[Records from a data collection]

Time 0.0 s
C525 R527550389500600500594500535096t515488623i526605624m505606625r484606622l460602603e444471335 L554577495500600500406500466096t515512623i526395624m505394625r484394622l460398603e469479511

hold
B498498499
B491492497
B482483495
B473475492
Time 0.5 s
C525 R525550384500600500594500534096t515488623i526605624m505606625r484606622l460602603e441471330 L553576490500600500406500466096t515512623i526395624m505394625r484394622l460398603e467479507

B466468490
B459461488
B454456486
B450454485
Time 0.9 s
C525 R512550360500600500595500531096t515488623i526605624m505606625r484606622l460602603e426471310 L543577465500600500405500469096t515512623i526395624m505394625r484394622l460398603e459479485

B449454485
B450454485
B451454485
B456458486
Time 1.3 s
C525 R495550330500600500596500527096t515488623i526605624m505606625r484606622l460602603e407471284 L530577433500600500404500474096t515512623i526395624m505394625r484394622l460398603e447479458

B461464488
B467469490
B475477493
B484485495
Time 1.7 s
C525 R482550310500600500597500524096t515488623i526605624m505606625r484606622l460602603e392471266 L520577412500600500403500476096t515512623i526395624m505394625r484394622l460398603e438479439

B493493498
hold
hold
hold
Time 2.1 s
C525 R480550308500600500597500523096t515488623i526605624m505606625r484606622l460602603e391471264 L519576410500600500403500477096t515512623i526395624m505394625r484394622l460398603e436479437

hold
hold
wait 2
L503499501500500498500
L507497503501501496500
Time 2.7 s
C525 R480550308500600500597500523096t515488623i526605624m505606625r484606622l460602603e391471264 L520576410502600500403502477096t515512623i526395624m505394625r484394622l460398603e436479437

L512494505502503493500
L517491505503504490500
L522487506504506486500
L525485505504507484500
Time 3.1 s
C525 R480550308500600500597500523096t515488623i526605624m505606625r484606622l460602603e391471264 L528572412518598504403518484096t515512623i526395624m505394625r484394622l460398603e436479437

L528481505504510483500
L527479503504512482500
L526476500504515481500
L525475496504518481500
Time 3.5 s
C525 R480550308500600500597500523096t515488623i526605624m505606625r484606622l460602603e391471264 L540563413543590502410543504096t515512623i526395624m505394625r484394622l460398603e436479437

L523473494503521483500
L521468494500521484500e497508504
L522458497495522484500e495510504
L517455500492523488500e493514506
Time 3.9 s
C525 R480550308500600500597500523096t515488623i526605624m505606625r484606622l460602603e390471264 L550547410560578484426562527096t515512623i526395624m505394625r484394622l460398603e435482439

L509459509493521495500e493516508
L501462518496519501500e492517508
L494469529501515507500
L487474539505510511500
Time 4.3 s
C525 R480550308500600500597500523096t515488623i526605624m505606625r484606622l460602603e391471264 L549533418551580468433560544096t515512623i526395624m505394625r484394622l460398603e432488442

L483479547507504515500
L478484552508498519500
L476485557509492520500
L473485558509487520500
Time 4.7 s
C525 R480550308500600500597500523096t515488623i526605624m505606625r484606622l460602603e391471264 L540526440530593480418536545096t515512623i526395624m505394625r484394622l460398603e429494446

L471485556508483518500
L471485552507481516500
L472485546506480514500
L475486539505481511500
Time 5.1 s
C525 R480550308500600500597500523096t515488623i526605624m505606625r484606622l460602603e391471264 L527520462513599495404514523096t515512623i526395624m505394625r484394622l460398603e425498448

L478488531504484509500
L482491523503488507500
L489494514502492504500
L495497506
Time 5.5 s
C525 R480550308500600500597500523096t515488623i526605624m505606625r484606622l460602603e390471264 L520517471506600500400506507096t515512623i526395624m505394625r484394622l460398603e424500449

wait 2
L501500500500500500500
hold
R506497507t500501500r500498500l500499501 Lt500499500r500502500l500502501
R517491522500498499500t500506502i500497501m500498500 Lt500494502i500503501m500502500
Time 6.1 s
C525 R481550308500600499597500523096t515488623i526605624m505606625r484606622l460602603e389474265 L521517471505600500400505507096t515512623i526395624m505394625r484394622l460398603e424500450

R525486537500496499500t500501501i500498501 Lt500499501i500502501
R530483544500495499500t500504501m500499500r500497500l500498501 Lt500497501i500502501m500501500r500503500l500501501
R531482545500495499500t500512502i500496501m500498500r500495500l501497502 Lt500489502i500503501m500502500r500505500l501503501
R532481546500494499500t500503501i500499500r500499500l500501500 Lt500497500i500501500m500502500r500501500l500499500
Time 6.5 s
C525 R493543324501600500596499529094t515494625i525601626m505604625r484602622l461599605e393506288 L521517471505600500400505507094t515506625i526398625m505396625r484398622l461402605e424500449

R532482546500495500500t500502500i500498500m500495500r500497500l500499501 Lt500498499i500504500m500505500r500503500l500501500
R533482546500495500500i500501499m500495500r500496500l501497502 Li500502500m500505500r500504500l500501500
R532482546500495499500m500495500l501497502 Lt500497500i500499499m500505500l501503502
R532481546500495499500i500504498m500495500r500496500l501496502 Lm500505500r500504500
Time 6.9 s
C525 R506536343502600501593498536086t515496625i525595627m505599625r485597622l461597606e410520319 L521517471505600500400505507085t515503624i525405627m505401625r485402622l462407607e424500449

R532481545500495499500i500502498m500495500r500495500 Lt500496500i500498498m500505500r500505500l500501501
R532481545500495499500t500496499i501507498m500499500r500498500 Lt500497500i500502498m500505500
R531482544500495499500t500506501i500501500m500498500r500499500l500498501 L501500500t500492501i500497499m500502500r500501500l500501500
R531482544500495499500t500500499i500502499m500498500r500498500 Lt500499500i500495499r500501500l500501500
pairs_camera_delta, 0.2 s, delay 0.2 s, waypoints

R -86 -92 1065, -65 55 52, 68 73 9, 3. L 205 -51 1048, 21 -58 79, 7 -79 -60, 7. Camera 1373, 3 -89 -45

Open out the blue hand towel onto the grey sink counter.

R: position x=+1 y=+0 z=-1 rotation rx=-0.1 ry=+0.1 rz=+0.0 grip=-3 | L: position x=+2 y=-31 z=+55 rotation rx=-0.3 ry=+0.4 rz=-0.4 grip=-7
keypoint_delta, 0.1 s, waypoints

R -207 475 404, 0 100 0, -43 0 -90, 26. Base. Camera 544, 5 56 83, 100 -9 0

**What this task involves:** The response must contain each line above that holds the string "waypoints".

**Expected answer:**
pairs_camera_delta, 0.2 s, delay 0.2 s, waypoints
keypoint_delta, 0.1 s, waypoints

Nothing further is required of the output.